Finch:基於試算表為核心的企業工作流程之財務會計基準測試
Finch: Benchmarking Finance & Accounting across Spreadsheet-Centric Enterprise Workflows
December 15, 2025
作者: Haoyu Dong, Pengkun Zhang, Yan Gao, Xuanyu Dong, Yilin Cheng, Mingzhe Lu, Adina Yakefu, Shuxin Zheng
cs.AI
摘要
我們推出金融與會計基準測試(Finch),用於評估AI代理在真實企業級專業工作流程中的表現——這些流程交織著數據輸入、結構化、格式化、網絡搜索、跨文件檢索、計算、建模、驗證、翻譯、可視化及報告生成。Finch數據源取自安然公司(涵蓋150名員工的15,000份電子表格與50萬封郵件)及其他金融機構的真實企業工作環境,完整保留多模態資料(文本、表格、公式、圖表、代碼與圖像)在真實場景中的雜亂特性,覆蓋預算編制、交易執行與資產管理等多元領域。
我們提出結合大型語言模型輔助發現與專家標註的工作流構建流程:(1)通過LLM輔助並經專家驗證的方式,從真實郵件線程與電子表格版本歷史中推導工作流;(2)對工作流進行精細化專家標註,耗費逾700小時領域專家工時。最終構建出包含384項任務的172個複合工作流,涉及1,710份含2700萬個單元格的電子表格及PDF等輔助文件,精準捕捉真實企業工作中固有的雜亂性、長期性、知識密集性與協作特性。
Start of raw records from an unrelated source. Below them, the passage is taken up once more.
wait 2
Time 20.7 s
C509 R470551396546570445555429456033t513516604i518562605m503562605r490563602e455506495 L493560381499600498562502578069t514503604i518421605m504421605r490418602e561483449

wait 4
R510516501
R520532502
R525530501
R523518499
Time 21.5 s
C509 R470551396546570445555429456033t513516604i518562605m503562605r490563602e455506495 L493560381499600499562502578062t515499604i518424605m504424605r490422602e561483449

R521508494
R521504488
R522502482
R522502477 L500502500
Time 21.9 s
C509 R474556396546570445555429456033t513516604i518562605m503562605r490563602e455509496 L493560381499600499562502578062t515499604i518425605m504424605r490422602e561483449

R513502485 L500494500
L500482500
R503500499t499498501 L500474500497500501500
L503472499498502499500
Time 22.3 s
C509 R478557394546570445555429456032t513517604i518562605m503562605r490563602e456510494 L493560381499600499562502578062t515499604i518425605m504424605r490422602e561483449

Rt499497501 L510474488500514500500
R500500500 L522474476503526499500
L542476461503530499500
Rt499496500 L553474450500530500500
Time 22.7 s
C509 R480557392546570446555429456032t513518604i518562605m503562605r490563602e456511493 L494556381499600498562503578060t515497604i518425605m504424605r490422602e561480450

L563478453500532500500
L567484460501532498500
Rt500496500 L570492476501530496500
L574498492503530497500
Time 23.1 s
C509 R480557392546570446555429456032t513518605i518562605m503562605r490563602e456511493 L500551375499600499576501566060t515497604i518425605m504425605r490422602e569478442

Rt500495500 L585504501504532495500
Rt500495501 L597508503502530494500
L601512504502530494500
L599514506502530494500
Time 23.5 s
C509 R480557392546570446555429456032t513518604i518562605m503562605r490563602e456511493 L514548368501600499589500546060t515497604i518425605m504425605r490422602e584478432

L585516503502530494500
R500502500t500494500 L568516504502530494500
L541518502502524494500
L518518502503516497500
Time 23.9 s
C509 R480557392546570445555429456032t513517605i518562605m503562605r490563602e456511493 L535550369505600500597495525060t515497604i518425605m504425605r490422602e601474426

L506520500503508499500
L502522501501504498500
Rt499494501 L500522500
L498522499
我們對包括GPT 5.1、Claude Sonnet 4.5、Gemini 3 Pro、Grok 4與Qwen 3 Max在內的前沿AI系統開展人機雙重評估:GPT 5.1 Pro耗時48小時僅通過38.4%的工作流,而Claude Sonnet 4.5通過率僅25.0%。深度案例分析進一步揭示真實企業工作流為AI代理帶來的核心挑戰。
English
We introduce a finance & accounting benchmark (Finch) for evaluating AI agents on real-world, enterprise-grade professional workflows -- interleaving data entry, structuring, formatting, web search, cross-file retrieval, calculation, modeling, validation, translation, visualization, and reporting. Finch is sourced from authentic enterprise workspaces at Enron (15,000 spreadsheets and 500,000 emails from 150 employees) and other financial institutions, preserving in-the-wild messiness across multimodal artifacts (text, tables, formulas, charts, code, and images) and spanning diverse domains such as budgeting, trading, and asset management.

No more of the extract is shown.